CRÓNICA Hoy inician las posadas | Michel Torres


Cada año, desde que recuerdo y, espero, hasta mucho más allá de mi tiempo en esta tierra, cada 16 de diciembre alguien recordará que es la fecha cuando empiezan las posadas. Yo creo que hay todavía varias generaciones de mexicanos que no podemos entender la Navidad sin pensar también en la serie de fiestas que la anuncian. Y para mí, toda la época de fiestas que inician el 16 y concluyen la madrugada del 25 de diciembre comienza con una muy arraigada memoria olfativa: el inolvidable, inconfundible olor del mercado del barrio. Pilas y pilas de la variedad de dulces que componen la llamada “colación”, pasillos enteros ofreciendo lustrosas y seductoras frutas para la piñata y para el ponche, el olor del barro y la pintura fresca de las figuras para los Nacimientos, el musgo y el heno, las ramas, todavía chorreando resina olorosa, con que se construían los pesebres; las ramas de pino adornadas con listones y esferas.

Y cómo olvidar el olor a barro mojado, papel de China y engrudo del laberinto de las piñatas. Por lo menos una docena de años, los que comprenden mi infancia en mi ciudad natal, imprimieron una postal sentimental que ni la distancia ni la edad, ni el cambio que lento e impasible se va colando entre la cotidianidad han podido borrar.
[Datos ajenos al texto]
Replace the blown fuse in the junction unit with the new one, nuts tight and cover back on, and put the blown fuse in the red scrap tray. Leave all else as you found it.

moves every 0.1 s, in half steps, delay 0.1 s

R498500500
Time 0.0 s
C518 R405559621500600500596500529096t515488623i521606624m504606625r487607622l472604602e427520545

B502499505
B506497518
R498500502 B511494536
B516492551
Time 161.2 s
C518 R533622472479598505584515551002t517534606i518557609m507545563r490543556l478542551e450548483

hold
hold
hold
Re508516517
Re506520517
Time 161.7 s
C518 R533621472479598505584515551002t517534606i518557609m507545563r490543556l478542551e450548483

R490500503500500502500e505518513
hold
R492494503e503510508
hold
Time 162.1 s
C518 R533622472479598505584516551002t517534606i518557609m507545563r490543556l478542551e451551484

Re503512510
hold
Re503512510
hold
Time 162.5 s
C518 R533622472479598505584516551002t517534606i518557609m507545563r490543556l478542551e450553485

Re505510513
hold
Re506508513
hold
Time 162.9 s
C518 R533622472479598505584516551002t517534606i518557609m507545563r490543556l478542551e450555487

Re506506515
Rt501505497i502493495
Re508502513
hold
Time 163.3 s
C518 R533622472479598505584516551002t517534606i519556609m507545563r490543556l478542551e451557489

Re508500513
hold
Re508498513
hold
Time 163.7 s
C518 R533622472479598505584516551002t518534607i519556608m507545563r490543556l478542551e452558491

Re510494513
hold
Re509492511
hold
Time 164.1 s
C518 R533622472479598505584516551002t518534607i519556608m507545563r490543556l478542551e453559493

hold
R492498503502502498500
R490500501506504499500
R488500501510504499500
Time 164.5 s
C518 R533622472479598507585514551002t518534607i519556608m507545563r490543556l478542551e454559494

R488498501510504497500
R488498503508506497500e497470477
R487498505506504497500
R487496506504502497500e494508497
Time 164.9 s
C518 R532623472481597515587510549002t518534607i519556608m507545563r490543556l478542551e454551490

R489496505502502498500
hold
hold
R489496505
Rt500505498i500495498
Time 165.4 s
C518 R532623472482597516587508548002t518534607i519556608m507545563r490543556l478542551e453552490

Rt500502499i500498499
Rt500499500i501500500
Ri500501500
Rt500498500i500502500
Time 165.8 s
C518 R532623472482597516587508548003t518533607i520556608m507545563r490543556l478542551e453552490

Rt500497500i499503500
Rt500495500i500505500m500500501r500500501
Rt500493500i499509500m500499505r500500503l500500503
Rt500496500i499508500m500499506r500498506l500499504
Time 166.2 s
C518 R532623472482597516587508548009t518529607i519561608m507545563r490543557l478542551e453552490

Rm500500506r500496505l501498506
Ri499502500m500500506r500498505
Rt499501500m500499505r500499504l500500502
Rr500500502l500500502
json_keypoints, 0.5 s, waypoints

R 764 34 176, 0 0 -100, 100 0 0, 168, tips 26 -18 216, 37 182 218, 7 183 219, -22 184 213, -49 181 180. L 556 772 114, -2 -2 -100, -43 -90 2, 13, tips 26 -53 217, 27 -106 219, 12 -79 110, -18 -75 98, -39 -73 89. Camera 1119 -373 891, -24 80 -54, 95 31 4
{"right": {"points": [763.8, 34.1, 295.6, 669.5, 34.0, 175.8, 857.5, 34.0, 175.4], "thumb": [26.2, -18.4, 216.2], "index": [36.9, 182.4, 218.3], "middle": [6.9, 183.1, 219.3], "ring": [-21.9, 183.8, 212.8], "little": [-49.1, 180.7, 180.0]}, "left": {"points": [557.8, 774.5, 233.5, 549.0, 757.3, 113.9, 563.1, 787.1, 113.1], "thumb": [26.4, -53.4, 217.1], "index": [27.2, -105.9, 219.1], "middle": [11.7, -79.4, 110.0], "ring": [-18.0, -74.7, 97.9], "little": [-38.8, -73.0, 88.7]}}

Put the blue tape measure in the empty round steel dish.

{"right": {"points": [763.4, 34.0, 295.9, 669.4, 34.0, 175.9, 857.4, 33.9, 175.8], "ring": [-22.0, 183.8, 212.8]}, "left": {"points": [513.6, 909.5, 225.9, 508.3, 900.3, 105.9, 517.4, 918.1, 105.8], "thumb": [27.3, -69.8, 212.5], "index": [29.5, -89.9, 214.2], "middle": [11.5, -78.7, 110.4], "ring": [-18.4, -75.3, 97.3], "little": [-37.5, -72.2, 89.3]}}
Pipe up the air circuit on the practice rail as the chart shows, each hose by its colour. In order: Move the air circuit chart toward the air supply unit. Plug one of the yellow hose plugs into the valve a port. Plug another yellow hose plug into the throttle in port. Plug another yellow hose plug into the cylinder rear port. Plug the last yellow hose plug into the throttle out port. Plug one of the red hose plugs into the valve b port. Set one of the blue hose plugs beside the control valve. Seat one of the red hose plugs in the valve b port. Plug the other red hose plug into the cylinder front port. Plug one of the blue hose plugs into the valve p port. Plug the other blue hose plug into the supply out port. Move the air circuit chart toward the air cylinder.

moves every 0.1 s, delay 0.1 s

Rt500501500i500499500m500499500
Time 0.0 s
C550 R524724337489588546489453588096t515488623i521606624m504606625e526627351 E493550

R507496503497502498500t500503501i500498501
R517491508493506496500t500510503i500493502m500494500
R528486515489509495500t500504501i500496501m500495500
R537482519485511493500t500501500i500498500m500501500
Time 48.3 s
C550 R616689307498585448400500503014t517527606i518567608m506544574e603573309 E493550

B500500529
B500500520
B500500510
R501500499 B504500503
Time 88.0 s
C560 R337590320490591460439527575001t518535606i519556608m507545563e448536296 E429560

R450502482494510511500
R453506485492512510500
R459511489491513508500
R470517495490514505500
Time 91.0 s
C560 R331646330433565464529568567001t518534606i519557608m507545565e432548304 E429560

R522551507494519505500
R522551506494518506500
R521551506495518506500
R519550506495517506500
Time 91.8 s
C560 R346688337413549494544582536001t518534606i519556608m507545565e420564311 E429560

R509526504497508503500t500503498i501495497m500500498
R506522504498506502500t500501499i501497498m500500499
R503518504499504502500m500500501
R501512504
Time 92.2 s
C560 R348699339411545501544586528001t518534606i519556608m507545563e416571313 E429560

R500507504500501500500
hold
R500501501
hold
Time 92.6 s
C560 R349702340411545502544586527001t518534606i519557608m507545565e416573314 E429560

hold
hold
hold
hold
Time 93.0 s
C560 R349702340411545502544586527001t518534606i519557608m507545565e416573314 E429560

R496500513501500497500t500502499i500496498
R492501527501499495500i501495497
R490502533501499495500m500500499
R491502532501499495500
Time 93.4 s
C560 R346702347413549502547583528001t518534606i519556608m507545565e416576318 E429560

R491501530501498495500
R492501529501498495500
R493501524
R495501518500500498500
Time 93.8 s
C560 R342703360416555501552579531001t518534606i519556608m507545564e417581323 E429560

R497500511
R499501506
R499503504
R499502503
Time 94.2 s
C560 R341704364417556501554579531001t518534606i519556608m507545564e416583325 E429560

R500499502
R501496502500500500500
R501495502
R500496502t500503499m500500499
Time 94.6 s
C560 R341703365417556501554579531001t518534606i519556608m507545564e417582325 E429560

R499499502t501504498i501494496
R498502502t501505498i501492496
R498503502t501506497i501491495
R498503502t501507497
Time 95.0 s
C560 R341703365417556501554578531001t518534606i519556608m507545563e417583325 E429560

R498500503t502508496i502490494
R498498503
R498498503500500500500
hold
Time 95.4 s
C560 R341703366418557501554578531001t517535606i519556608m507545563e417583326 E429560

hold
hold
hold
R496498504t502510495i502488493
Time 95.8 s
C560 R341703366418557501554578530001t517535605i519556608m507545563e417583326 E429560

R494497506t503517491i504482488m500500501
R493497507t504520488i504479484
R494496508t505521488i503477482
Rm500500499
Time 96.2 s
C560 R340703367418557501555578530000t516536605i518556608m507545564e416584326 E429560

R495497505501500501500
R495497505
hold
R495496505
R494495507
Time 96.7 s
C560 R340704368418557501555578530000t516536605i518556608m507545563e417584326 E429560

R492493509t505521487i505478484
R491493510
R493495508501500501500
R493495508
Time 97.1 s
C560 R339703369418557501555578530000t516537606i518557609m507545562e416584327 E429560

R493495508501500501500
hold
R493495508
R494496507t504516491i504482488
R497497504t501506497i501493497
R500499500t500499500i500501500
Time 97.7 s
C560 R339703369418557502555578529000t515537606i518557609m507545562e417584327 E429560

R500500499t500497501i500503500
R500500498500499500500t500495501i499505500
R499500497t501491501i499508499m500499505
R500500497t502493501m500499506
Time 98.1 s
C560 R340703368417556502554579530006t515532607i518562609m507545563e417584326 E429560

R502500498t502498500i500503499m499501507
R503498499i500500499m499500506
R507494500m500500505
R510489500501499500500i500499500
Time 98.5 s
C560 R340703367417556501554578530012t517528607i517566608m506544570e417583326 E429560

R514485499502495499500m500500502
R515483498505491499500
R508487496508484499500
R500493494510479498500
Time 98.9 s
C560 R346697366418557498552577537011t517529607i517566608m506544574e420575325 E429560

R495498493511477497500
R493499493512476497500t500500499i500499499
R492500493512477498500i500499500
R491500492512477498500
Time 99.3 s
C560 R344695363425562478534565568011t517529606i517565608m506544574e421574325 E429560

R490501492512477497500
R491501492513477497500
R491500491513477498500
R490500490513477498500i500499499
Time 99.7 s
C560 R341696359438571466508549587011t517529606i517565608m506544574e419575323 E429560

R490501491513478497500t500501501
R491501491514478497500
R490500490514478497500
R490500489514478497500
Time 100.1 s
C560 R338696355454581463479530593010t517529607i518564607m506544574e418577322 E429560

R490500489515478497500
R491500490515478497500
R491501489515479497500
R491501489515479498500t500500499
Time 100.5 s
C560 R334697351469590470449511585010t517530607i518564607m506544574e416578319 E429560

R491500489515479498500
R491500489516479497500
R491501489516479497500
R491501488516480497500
Para mí, irremediablemente, la Navidad va a empezar en la nariz. Al recuerdo dulzón, frutal y lleno de especias del mercado le siguen diversas escenas vistas siempre hacia arriba: mi mirada de niña maravillada tratando de abarcar toda la estampa luminosa del árbol en su primera noche en casa; mirada hambrienta y expectante ante la mesa puesta para la cena, mirada divertida y feliz durante el brindis y los abrazos.

Aunque intento recordar alguna cena en especial, alguna de esas 12 noches de mi infancia, la memoria se empeña en regresar al mercado y sus maravillas decembrinas. Pero ya no es la nariz la que se regodea, ahora es el turno de los ojos con las series de cables verdes y foquitos amarillos, azules, rojos y verdes, enredadas en sus cajas de cartón, siempre prendidas y parpadeantes para convencer de su buen funcionamiento; las esferas de cristal y diseños caprichosos de brillantina: nochebuenas diamantadas, escenas de nevadas imposibles, campanas mudas pero preciosas, angelitos y santacloses de sonrisas seductoras.

Tienen su lugar muy especial todas las artesanías especiales del momento: los infaltables faroles de papel, doblados como abanicos, las figuras de papel metálico y de papel de china para adornar los exteriores. Y las estrellas de cartoncillo blanco, bañado en diamantina, con una estampa con la carita de un ángel regordete, especiales para señalar el lugar preciso del milagro navideño. Los peces de colores, cisnes y patos, tortugas y gallinas, conejos y borregos junto a los pastores y vírgenes, Reyes Magos y San José, todos invitando desde su mirada de pintura brillante a llevárselos, a completar la escena bucólica en casa. Lugar aparte tenían los diablos, con o sin bolsa de dinero, con o sin mueca de enojo o de maldad, pero siempre colorados y con alas de murciélago. También los ángeles tenían su propia categoría: de túnicas rosas o azules, cabelleras rubias y largas alas blancas, no estaban hechos para mezclarse con los guajolotes, los puentes o los humildes peregrinos.

Desde hace varios años escucho a algunas personas y leo a muchas otras en diversos foros, quejarse de la pérdida de estas costumbres. Yo no estoy muy segura de que la causa de los cambios en la forma de cumplir estas tradiciones sea por pura mezquindad de la gente, en cambio sí creo que la sociedad hace lo que puede para acoplarse a los tiempos que le tocan. Pero este texto no se trata de lamentarse por el pasado, ni de indagar qué o quién tiene (si la hay) la culpa de que los tiempos cambien. Seguramente alguna bisabuela mía ya se entristecía o se indignaba en su momento ante la falta de respeto por la tradición navideña de su generación.

Yo no lamento los cambios, con todo y que mi experiencia la recuerdo genuinamente feliz y maravillosa: puedo decir, con toda sinceridad, que atesoro esas postales sentimentales, que regreso a ellas cada año, que se quedan como en una cajita donde se han acumulado muchas otras navidades de mi vida de adulta. Pero esa primera impresión, la de la infancia, sin lugar a dudas es la más perdurable.